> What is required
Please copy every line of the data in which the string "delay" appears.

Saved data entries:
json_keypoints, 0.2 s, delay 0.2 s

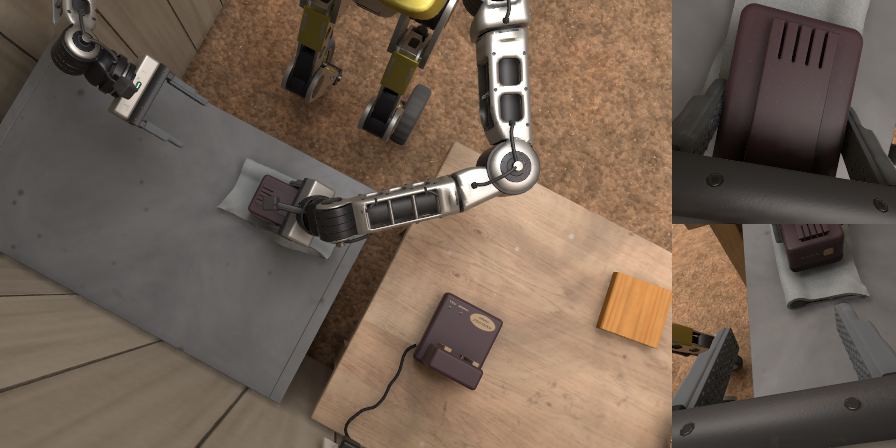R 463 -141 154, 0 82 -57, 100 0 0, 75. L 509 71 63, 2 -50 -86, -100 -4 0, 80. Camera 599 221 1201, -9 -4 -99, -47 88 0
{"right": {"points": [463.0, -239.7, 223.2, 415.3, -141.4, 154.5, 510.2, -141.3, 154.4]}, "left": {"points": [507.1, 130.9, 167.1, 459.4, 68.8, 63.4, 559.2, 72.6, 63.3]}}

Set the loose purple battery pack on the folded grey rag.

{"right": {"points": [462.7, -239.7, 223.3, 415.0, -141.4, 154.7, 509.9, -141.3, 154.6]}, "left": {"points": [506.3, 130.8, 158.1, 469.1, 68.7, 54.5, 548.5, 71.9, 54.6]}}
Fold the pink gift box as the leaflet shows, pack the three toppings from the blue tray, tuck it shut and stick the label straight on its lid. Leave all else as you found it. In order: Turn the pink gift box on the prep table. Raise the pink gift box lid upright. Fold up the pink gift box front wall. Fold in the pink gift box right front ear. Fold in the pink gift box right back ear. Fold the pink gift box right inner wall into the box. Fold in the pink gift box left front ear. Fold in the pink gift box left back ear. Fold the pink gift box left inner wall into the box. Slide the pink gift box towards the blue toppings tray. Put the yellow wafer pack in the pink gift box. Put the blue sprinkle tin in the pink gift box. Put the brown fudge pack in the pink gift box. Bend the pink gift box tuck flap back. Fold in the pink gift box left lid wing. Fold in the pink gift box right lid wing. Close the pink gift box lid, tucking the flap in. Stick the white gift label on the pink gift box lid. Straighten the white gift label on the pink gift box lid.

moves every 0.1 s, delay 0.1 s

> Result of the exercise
json_keypoints, 0.2 s, delay 0.2 s
moves every 0.1 s, delay 0.1 s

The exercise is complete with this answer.